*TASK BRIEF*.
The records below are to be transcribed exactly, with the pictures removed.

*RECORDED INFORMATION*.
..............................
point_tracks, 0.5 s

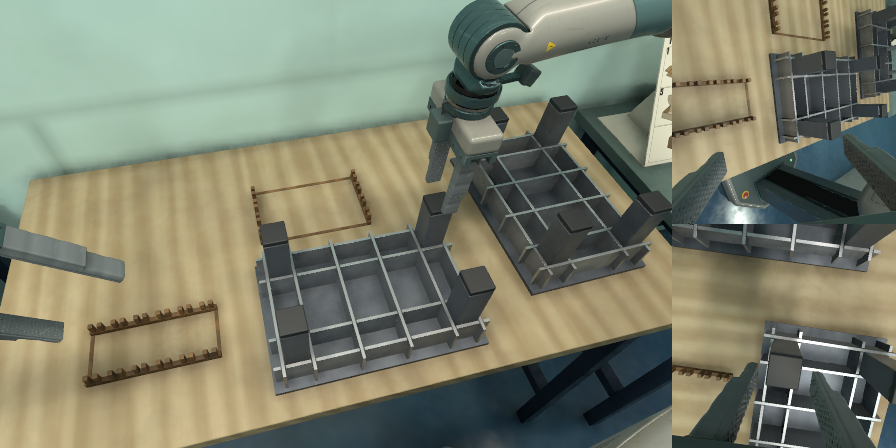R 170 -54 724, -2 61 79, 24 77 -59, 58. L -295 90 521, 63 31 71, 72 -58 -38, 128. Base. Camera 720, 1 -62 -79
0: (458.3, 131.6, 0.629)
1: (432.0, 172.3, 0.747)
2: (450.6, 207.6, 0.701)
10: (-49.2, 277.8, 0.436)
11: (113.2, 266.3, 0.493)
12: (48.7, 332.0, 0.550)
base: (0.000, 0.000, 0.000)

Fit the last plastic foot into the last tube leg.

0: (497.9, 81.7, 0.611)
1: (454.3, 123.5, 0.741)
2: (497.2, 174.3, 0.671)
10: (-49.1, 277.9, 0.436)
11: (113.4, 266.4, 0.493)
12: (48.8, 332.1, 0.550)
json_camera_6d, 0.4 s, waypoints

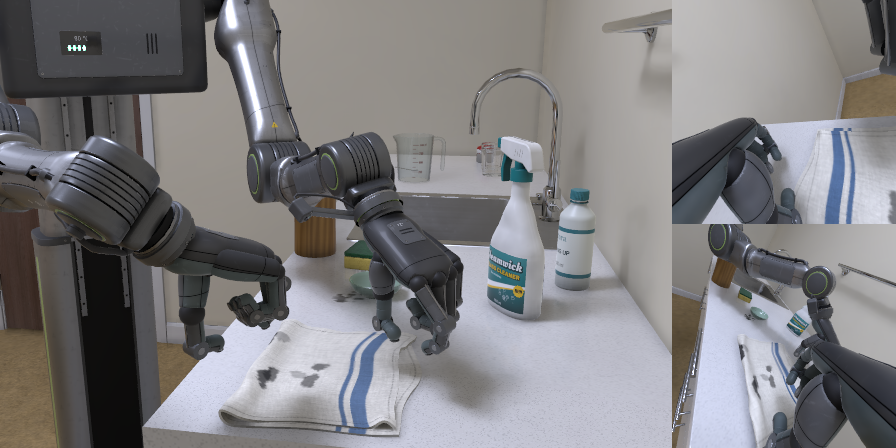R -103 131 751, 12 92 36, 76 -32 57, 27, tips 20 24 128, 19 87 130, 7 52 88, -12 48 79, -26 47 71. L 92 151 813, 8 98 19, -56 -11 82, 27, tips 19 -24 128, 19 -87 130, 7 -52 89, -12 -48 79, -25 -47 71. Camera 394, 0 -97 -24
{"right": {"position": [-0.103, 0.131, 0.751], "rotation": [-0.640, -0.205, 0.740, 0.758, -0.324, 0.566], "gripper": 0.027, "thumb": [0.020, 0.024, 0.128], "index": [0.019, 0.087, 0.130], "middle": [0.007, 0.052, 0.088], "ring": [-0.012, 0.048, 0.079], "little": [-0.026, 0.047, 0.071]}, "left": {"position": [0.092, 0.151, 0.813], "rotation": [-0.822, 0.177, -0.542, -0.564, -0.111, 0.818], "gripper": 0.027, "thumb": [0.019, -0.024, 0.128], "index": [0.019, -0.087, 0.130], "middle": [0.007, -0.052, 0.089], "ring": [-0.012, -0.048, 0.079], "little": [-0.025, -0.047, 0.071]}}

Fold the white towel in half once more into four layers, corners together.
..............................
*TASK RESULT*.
point_tracks, 0.5 s

R 170 -54 724, -2 61 79, 24 77 -59, 58. L -295 90 521, 63 31 71, 72 -58 -38, 128. Base. Camera 720, 1 -62 -79
0: (458.3, 131.6, 0.629)
1: (432.0, 172.3, 0.747)
2: (450.6, 207.6, 0.701)
10: (-49.2, 277.8, 0.436)
11: (113.2, 266.3, 0.493)
12: (48.7, 332.0, 0.550)
base: (0.000, 0.000, 0.000)

Fit the last plastic foot into the last tube leg.

0: (497.9, 81.7, 0.611)
1: (454.3, 123.5, 0.741)
2: (497.2, 174.3, 0.671)
10: (-49.1, 277.9, 0.436)
11: (113.4, 266.4, 0.493)
12: (48.8, 332.1, 0.550)
json_camera_6d, 0.4 s, waypoints

R -103 131 751, 12 92 36, 76 -32 57, 27, tips 20 24 128, 19 87 130, 7 52 88, -12 48 79, -26 47 71. L 92 151 813, 8 98 19, -56 -11 82, 27, tips 19 -24 128, 19 -87 130, 7 -52 89, -12 -48 79, -25 -47 71. Camera 394, 0 -97 -24
{"right": {"position": [-0.103, 0.131, 0.751], "rotation": [-0.640, -0.205, 0.740, 0.758, -0.324, 0.566], "gripper": 0.027, "thumb": [0.020, 0.024, 0.128], "index": [0.019, 0.087, 0.130], "middle": [0.007, 0.052, 0.088], "ring": [-0.012, 0.048, 0.079], "little": [-0.026, 0.047, 0.071]}, "left": {"position": [0.092, 0.151, 0.813], "rotation": [-0.822, 0.177, -0.542, -0.564, -0.111, 0.818], "gripper": 0.027, "thumb": [0.019, -0.024, 0.128], "index": [0.019, -0.087, 0.130], "middle": [0.007, -0.052, 0.089], "ring": [-0.012, -0.048, 0.079], "little": [-0.025, -0.047, 0.071]}}

Fold the white towel in half once more into four layers, corners together.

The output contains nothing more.